L’Union Sociale pour l’Habitat de BFC et la Fédération Nationale Solidarité Femmes viennent de renouveler leur convention pour soutenir le relogement des femmes victimes de violences conjugales et de leurs enfants. Actif depuis 2022, ce partenariat vise à accompagner au mieux les femmes, à former les professionnels et les faire se rencontrer, ainsi qu'à favoriser le repérage des situations de violence par les bailleurs sociaux.
Selon les chiffres du ministère de l'Intérieur en 2024, 107 femmes ont été victimes de féminicides, 270 de tentatives de féminicides, et 906 femmes ont tenté ou se sont suicidées suite au harcèlement par leur (ex-)conjoint. D’après une enquête menée par l’IFOP en partenariat avec le Crédit Mutuel et la Fédération Nationale Solidarité Femmes (FNSF) en 2025, 40% des femmes en couple interrogées ne pourraient pas payer seules un loyer si elles devaient quitter le foyer conjugal et 44% ne pourraient pas le quitter sans une aide économique extérieure. La question du (re)logement des femmes victimes est donc centrale, comme le souligne Juliane Charton, responsable du pôle Hébergement-Logement au sein de la FNSF : "Le logement est une condition matérielle décisive pour mettre en sécurité les femmes et leurs enfants et leur permettre de se reconstruire".

L'USH BFC et la FNSF ont organisé une conférence de presse à l'occasion du renouvellement de leur partenariat le 12 février 2026. Crédits photo : Christine Müller-Wille
Les bailleurs sociaux de Bourgogne-Franche-Comté et leurs partenaires se mobilisent donc depuis de longue date pour répondre à cet enjeu vital. Unis depuis 2022 par une convention, l’Union Sociale pour l’Habitat de BFC (USH BFC) et la FNSF viennent de la renouveler, jusqu'en 2028. Concrètement, ce partenariat permet aux femmes de bénéficier d’un accompagnement spécialisé, porté par les associations locales, et d’un relogement dans des délais très restreints par les bailleurs adhérents ; aux professionnels de se rencontrer et d'échanger (partage d’une culture commune, fluidification des parcours, etc.) ; aux bailleurs de bénéficier de formations pour les équipes de terrain (repérage et orientation) et d’outils de communication en direction des locataires (affiches, vidéos) pour favoriser le repérage des situations de violences et l’orientation vers les structures locales.

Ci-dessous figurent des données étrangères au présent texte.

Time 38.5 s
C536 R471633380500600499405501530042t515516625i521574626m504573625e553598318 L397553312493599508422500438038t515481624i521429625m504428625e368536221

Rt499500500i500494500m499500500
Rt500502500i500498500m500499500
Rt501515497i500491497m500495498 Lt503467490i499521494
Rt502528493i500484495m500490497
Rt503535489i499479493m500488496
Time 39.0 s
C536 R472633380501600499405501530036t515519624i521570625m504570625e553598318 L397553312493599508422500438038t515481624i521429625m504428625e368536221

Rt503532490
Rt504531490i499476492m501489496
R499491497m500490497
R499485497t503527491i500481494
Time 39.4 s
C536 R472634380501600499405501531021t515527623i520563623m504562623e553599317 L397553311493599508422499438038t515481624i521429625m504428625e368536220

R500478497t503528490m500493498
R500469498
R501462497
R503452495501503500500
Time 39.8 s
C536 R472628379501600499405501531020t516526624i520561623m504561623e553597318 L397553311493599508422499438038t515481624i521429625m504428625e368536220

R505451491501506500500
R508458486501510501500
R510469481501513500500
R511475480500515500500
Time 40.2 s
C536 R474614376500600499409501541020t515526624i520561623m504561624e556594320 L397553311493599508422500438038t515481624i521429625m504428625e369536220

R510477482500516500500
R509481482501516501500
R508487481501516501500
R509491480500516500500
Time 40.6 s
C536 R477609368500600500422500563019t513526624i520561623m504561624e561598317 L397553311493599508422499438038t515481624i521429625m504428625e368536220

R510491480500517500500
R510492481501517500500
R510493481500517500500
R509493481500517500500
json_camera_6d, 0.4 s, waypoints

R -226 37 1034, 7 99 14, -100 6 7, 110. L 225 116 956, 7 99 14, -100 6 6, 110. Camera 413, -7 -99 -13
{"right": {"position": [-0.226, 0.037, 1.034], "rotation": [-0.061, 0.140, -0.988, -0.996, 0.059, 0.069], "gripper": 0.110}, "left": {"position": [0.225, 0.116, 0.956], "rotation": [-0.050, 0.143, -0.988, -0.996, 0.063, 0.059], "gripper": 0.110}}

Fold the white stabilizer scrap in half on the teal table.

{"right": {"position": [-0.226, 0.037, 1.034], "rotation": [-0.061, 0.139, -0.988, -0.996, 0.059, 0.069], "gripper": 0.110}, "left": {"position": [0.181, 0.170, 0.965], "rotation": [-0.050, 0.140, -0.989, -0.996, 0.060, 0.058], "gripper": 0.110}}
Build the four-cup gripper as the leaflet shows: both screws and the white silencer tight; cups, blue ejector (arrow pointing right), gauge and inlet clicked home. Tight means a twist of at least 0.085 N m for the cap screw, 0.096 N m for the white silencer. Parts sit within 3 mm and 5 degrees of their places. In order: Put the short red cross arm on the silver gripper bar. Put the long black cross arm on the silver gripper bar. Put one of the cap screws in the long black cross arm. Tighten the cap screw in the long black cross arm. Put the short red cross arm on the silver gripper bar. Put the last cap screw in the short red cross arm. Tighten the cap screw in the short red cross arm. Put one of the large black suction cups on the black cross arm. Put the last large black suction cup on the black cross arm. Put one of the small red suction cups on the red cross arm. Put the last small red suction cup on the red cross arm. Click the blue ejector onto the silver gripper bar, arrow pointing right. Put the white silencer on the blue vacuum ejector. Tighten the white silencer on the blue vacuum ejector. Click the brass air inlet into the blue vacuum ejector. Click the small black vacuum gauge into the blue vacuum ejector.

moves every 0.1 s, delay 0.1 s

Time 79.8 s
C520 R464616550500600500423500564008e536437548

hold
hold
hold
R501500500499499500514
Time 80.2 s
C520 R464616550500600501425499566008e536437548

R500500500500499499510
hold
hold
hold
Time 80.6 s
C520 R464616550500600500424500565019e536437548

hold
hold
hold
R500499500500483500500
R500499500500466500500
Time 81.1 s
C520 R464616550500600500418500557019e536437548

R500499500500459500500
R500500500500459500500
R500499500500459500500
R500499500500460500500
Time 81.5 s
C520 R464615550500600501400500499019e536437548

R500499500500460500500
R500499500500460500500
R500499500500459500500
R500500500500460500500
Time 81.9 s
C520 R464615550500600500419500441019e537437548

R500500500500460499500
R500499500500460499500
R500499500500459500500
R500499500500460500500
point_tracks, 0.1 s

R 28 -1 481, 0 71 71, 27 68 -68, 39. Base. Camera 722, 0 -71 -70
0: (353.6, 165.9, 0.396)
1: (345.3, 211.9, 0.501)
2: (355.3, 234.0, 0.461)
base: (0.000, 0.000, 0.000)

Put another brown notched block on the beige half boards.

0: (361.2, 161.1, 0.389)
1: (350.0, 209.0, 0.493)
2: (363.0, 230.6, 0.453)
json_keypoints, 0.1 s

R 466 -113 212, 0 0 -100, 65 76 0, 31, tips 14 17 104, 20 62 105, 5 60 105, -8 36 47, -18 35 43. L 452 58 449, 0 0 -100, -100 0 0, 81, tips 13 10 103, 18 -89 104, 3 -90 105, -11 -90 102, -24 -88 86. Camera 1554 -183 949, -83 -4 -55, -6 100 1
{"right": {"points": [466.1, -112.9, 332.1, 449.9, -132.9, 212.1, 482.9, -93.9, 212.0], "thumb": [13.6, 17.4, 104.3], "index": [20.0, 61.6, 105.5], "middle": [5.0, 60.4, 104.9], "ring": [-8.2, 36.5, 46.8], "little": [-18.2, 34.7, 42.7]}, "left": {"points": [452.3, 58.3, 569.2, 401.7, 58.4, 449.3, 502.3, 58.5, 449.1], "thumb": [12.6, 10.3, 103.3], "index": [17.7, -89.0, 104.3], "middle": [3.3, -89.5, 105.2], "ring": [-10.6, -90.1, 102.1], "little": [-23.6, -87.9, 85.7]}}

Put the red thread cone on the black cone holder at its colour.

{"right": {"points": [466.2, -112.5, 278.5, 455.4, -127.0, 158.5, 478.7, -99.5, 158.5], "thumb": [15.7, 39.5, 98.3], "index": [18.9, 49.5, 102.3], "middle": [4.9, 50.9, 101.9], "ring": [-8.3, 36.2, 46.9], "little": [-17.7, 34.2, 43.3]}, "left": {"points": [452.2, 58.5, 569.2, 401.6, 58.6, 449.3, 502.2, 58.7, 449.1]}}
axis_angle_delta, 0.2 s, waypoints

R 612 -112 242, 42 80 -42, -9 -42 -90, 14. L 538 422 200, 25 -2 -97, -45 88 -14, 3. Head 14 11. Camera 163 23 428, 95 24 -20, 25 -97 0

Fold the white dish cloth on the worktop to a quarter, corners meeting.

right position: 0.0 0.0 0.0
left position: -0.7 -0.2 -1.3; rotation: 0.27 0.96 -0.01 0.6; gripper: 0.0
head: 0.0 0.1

Entre 2022 et 2025, 24 situations très prioritaires ont été traitées spécifiquement dans le cadre de la convention. Elles ont fait l’objet d’une fiche de liaison traitée par la FNSF et retransmise aux bailleurs locaux : 58% des femmes concernées ont été relogées en moins de 3 mois, 87,5% en moins de 6 mois. "Chaque fois qu’un signalement est remonté, les bailleurs sociaux lui donnent la priorité", confirme François-Xavier Dugourd, président de l'USH BFC.
Reloger et accompagner

Sur ces attributions de logement, 161 situations (161 femmes et 226 enfants) ont bénéficié de l’accompagnement réalisé par les associations locales adhérentes à la Fédération Nationale Solidarité Femmes entre 2023 et 2025. Sur le plan local, ces associations sont Solidarité Femmes à Dijon, Besançon et dans le Territoire de Belfort, ainsi que Les Pep 71 – CHRS L’Écluse – Chalon-sur-Saône.